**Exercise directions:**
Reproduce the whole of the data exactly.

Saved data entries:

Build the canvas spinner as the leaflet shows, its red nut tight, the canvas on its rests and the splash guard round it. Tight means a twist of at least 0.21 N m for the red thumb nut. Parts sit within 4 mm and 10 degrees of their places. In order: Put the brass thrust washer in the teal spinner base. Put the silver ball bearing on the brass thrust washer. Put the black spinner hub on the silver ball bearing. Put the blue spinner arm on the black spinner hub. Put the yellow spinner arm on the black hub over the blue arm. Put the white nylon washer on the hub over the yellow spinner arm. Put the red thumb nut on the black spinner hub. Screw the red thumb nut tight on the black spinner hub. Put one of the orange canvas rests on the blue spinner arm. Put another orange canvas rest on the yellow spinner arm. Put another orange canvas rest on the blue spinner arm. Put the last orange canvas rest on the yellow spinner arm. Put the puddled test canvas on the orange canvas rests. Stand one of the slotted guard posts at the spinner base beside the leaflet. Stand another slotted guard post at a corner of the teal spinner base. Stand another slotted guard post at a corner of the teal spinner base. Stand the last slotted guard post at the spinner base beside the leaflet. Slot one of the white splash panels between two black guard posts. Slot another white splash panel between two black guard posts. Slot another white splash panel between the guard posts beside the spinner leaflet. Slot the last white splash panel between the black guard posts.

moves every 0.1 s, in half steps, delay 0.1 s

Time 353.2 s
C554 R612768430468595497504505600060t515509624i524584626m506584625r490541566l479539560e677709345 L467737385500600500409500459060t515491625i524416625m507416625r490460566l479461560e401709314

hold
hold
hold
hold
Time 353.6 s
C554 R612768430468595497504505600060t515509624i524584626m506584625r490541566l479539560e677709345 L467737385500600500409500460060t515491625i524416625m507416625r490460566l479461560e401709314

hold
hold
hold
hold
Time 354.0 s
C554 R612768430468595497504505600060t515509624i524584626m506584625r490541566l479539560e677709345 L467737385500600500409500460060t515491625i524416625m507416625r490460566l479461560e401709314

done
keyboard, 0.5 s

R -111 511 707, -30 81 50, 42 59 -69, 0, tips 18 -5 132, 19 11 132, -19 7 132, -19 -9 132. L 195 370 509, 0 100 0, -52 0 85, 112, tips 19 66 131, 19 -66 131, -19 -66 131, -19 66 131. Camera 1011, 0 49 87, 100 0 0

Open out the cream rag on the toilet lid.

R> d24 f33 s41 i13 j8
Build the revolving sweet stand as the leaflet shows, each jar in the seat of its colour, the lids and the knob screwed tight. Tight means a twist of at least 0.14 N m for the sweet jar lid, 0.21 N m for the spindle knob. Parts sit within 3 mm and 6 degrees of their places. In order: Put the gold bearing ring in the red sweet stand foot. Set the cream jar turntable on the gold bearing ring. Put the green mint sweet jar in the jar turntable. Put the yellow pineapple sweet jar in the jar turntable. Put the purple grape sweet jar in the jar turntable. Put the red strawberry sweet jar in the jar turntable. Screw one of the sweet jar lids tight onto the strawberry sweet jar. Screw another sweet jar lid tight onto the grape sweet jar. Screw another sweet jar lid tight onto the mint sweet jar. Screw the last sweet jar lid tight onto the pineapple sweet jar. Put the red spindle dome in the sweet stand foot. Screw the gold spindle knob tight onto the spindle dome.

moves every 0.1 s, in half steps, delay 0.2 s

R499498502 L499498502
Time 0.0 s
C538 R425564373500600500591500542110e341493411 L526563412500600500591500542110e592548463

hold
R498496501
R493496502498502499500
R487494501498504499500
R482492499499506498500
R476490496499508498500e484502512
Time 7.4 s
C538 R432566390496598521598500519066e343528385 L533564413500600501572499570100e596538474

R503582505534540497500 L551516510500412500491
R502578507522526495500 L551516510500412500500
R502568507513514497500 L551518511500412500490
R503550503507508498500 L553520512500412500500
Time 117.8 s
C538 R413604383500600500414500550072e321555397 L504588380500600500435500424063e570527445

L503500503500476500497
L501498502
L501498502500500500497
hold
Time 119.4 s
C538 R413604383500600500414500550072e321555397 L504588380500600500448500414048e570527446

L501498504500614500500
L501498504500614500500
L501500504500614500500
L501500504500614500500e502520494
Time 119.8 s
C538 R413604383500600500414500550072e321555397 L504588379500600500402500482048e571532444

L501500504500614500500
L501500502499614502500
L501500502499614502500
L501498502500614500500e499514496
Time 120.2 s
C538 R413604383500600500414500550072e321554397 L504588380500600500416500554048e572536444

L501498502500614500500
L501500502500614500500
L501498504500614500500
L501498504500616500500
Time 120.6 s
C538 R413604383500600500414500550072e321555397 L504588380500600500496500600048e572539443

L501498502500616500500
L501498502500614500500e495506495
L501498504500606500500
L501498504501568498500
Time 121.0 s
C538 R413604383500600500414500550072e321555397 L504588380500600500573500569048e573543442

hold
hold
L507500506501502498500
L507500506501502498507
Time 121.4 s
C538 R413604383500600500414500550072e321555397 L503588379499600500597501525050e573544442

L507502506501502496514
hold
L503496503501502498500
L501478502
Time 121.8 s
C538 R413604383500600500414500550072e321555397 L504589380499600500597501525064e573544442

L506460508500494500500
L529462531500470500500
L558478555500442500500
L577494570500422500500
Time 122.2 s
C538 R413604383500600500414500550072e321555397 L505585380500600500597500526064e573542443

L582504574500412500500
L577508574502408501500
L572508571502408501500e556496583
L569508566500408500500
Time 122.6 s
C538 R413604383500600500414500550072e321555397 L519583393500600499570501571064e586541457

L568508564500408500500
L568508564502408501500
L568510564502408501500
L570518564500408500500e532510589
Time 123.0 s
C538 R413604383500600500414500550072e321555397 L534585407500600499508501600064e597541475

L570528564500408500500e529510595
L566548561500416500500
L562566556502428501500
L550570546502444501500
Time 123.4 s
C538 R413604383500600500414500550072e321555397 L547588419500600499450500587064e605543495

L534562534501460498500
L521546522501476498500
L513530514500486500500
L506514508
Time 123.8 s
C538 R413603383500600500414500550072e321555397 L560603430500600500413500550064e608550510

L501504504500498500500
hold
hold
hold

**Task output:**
Build the canvas spinner as the leaflet shows, its red nut tight, the canvas on its rests and the splash guard round it. Tight means a twist of at least 0.21 N m for the red thumb nut. Parts sit within 4 mm and 10 degrees of their places. In order: Put the brass thrust washer in the teal spinner base. Put the silver ball bearing on the brass thrust washer. Put the black spinner hub on the silver ball bearing. Put the blue spinner arm on the black spinner hub. Put the yellow spinner arm on the black hub over the blue arm. Put the white nylon washer on the hub over the yellow spinner arm. Put the red thumb nut on the black spinner hub. Screw the red thumb nut tight on the black spinner hub. Put one of the orange canvas rests on the blue spinner arm. Put another orange canvas rest on the yellow spinner arm. Put another orange canvas rest on the blue spinner arm. Put the last orange canvas rest on the yellow spinner arm. Put the puddled test canvas on the orange canvas rests. Stand one of the slotted guard posts at the spinner base beside the leaflet. Stand another slotted guard post at a corner of the teal spinner base. Stand another slotted guard post at a corner of the teal spinner base. Stand the last slotted guard post at the spinner base beside the leaflet. Slot one of the white splash panels between two black guard posts. Slot another white splash panel between two black guard posts. Slot another white splash panel between the guard posts beside the spinner leaflet. Slot the last white splash panel between the black guard posts.

moves every 0.1 s, in half steps, delay 0.1 s

Time 353.2 s
C554 R612768430468595497504505600060t515509624i524584626m506584625r490541566l479539560e677709345 L467737385500600500409500459060t515491625i524416625m507416625r490460566l479461560e401709314

hold
hold
hold
hold
Time 353.6 s
C554 R612768430468595497504505600060t515509624i524584626m506584625r490541566l479539560e677709345 L467737385500600500409500460060t515491625i524416625m507416625r490460566l479461560e401709314

hold
hold
hold
hold
Time 354.0 s
C554 R612768430468595497504505600060t515509624i524584626m506584625r490541566l479539560e677709345 L467737385500600500409500460060t515491625i524416625m507416625r490460566l479461560e401709314

done
keyboard, 0.5 s

R -111 511 707, -30 81 50, 42 59 -69, 0, tips 18 -5 132, 19 11 132, -19 7 132, -19 -9 132. L 195 370 509, 0 100 0, -52 0 85, 112, tips 19 66 131, 19 -66 131, -19 -66 131, -19 66 131. Camera 1011, 0 49 87, 100 0 0

Open out the cream rag on the toilet lid.

R> d24 f33 s41 i13 j8
Build the revolving sweet stand as the leaflet shows, each jar in the seat of its colour, the lids and the knob screwed tight. Tight means a twist of at least 0.14 N m for the sweet jar lid, 0.21 N m for the spindle knob. Parts sit within 3 mm and 6 degrees of their places. In order: Put the gold bearing ring in the red sweet stand foot. Set the cream jar turntable on the gold bearing ring. Put the green mint sweet jar in the jar turntable. Put the yellow pineapple sweet jar in the jar turntable. Put the purple grape sweet jar in the jar turntable. Put the red strawberry sweet jar in the jar turntable. Screw one of the sweet jar lids tight onto the strawberry sweet jar. Screw another sweet jar lid tight onto the grape sweet jar. Screw another sweet jar lid tight onto the mint sweet jar. Screw the last sweet jar lid tight onto the pineapple sweet jar. Put the red spindle dome in the sweet stand foot. Screw the gold spindle knob tight onto the spindle dome.

moves every 0.1 s, in half steps, delay 0.2 s

R499498502 L499498502
Time 0.0 s
C538 R425564373500600500591500542110e341493411 L526563412500600500591500542110e592548463

hold
R498496501
R493496502498502499500
R487494501498504499500
R482492499499506498500
R476490496499508498500e484502512
Time 7.4 s
C538 R432566390496598521598500519066e343528385 L533564413500600501572499570100e596538474

R503582505534540497500 L551516510500412500491
R502578507522526495500 L551516510500412500500
R502568507513514497500 L551518511500412500490
R503550503507508498500 L553520512500412500500
Time 117.8 s
C538 R413604383500600500414500550072e321555397 L504588380500600500435500424063e570527445

L503500503500476500497
L501498502
L501498502500500500497
hold
Time 119.4 s
C538 R413604383500600500414500550072e321555397 L504588380500600500448500414048e570527446

L501498504500614500500
L501498504500614500500
L501500504500614500500
L501500504500614500500e502520494
Time 119.8 s
C538 R413604383500600500414500550072e321555397 L504588379500600500402500482048e571532444

L501500504500614500500
L501500502499614502500
L501500502499614502500
L501498502500614500500e499514496
Time 120.2 s
C538 R413604383500600500414500550072e321554397 L504588380500600500416500554048e572536444

L501498502500614500500
L501500502500614500500
L501498504500614500500
L501498504500616500500
Time 120.6 s
C538 R413604383500600500414500550072e321555397 L504588380500600500496500600048e572539443

L501498502500616500500
L501498502500614500500e495506495
L501498504500606500500
L501498504501568498500
Time 121.0 s
C538 R413604383500600500414500550072e321555397 L504588380500600500573500569048e573543442

hold
hold
L507500506501502498500
L507500506501502498507
Time 121.4 s
C538 R413604383500600500414500550072e321555397 L503588379499600500597501525050e573544442

L507502506501502496514
hold
L503496503501502498500
L501478502
Time 121.8 s
C538 R413604383500600500414500550072e321555397 L504589380499600500597501525064e573544442

L506460508500494500500
L529462531500470500500
L558478555500442500500
L577494570500422500500
Time 122.2 s
C538 R413604383500600500414500550072e321555397 L505585380500600500597500526064e573542443

L582504574500412500500
L577508574502408501500
L572508571502408501500e556496583
L569508566500408500500
Time 122.6 s
C538 R413604383500600500414500550072e321555397 L519583393500600499570501571064e586541457

L568508564500408500500
L568508564502408501500
L568510564502408501500
L570518564500408500500e532510589
Time 123.0 s
C538 R413604383500600500414500550072e321555397 L534585407500600499508501600064e597541475

L570528564500408500500e529510595
L566548561500416500500
L562566556502428501500
L550570546502444501500
Time 123.4 s
C538 R413604383500600500414500550072e321555397 L547588419500600499450500587064e605543495

L534562534501460498500
L521546522501476498500
L513530514500486500500
L506514508
Time 123.8 s
C538 R413603383500600500414500550072e321555397 L560603430500600500413500550064e608550510

L501504504500498500500
hold
hold
hold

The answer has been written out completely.